As a part of this programme, up to 3,500 individual kauri trees will be monitored, through looking at the health of the foliage, trunk and surrounding vegetation. There will also be over 800 samples of soil and roots taken, and analysed for presence of P. agathidicida by Plant and Food Research.  

“As mana whenua of the Waitakere Ranges, Te Kawerau Ā Maki have expressly requested that the soils be utilised to the best of the collective research capability of the New Zealand research community to inform knowledge on kauri dieback”, says Nari. 

As such, the soil samples will be analysed first through the standard diagnostic protocol at Plant and Food Research and then by researchers from the Host, Pathogen & Environment; Risk Assessment & Ecosystem Impacts; and Control, Protect, Cure themes within Ngā Rākau Taketake. These analyses will investigate the chemical, physical and biological properties of the soil, providing information on how these factors could affect pathogen survival, establishment, suppression and spread.  

“This is a large team effort being led by Auckland Council which highlights the opportunity for operational management and researchers to work together, more efficiently utilise resources and increase our collective knowledge on the ecology, pathology and management of kauri dieback.” 

Also contributing to the programme are researchers from Massey University, Manaaki Whenua – Landcare Research, Victoria University of Wellington, Auckland University of Technology, The University of Auckland and The George Mason Centre for the Natural Environment, with a focus on post-graduate students carrying out a lot of this research. 

For those areas in the Waitākere Ranges that are being studied for the first time, this program will provide a better understanding of the extent of kauri dieback disease across the regional park.

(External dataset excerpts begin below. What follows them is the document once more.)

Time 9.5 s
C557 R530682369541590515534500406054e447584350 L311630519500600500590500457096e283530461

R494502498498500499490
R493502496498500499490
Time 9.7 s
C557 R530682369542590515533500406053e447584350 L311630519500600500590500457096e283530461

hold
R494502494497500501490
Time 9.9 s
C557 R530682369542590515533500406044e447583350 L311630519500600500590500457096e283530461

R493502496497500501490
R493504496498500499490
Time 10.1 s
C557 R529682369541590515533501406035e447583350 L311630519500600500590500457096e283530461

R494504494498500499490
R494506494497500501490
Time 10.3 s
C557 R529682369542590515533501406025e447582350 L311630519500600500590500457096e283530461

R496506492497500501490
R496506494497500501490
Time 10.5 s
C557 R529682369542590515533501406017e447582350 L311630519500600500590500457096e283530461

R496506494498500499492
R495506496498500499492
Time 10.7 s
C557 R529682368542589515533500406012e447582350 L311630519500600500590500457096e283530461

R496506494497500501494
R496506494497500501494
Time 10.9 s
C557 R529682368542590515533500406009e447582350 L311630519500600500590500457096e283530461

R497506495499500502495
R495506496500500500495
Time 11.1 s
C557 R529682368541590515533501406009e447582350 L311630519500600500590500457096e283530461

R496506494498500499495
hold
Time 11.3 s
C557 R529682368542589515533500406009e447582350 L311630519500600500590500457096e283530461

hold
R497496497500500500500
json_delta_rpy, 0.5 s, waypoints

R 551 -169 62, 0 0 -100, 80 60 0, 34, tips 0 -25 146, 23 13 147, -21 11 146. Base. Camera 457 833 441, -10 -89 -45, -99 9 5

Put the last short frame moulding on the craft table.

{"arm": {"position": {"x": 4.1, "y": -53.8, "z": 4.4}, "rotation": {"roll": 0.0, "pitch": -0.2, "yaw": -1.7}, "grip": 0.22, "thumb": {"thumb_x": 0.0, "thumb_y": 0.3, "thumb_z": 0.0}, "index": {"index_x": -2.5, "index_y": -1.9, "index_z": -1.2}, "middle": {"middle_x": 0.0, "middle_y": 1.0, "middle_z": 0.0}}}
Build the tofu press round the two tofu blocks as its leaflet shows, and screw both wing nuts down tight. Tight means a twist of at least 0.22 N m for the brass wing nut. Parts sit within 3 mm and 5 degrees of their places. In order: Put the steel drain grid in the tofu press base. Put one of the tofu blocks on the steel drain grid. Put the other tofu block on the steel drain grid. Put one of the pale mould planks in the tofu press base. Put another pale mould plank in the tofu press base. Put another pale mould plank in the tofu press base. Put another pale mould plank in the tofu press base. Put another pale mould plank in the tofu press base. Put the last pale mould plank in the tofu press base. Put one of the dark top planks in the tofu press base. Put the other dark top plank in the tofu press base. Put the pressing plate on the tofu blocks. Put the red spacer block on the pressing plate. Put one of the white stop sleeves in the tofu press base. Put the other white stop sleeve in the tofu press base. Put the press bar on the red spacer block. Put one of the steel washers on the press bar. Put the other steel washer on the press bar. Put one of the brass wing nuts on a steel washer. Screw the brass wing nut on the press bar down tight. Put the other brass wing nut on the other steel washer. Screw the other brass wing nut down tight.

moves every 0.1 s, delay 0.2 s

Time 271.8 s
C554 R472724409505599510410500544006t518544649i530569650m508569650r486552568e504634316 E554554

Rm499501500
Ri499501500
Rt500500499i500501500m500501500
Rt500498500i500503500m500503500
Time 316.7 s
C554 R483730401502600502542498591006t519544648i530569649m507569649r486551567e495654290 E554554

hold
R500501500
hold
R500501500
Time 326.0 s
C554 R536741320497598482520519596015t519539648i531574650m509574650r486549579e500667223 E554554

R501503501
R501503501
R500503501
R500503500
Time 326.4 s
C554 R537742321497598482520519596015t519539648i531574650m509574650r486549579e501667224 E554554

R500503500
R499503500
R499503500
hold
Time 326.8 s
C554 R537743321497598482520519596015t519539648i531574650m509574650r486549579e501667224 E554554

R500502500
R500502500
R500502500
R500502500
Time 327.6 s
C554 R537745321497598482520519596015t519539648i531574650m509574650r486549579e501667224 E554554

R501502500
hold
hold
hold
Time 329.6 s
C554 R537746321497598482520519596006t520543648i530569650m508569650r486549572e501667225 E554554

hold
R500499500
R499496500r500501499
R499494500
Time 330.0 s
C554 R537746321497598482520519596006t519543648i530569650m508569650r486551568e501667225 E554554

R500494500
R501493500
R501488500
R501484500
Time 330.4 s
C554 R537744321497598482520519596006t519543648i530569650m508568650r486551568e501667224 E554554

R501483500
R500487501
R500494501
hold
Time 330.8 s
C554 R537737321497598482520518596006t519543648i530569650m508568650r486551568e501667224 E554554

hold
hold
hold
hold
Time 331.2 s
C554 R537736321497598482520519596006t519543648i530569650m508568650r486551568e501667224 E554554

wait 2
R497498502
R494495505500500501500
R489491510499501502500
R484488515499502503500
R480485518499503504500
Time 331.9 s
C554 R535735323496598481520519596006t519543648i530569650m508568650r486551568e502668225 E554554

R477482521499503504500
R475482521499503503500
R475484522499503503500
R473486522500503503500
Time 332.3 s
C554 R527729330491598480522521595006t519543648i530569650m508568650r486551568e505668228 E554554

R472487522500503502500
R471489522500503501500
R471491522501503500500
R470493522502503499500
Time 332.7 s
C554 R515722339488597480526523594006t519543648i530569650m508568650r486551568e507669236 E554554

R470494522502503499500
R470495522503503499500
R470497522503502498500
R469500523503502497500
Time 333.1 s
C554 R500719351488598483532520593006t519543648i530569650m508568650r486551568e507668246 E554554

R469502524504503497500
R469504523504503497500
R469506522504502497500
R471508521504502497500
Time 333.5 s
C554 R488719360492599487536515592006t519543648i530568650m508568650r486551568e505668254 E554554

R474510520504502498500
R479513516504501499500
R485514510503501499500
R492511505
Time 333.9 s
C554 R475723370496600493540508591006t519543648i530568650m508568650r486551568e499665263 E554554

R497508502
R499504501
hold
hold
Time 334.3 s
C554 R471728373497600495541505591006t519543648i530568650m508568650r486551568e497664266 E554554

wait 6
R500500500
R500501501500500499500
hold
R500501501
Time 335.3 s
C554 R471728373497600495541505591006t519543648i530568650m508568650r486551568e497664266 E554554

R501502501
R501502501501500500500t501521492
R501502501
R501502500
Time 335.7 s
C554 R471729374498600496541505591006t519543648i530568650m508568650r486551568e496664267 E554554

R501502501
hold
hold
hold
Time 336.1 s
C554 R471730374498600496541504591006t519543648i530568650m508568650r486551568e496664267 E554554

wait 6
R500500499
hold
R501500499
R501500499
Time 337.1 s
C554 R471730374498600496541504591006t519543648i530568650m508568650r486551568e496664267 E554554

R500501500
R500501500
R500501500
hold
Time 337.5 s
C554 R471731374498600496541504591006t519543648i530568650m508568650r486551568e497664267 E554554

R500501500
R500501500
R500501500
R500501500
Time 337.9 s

In the areas that have been studied already, this program will provide the chance to assess how P. agathidicida has spread and how expression of the disease may have changed over time.  

This will be the first monitoring programme to provide a comprehensive assessment of the prevalence of kauri dieback disease in the Waitākere Ranges, and will provide essential information for the Council to consider when determining how best to apply management interventions in the regional park in order to protect the health of our iconic kauri. The data provided by this programme, especially in terms of understanding how the pathogen establishes, survives and spreads, will play a vital role in how the disease is managed across the country.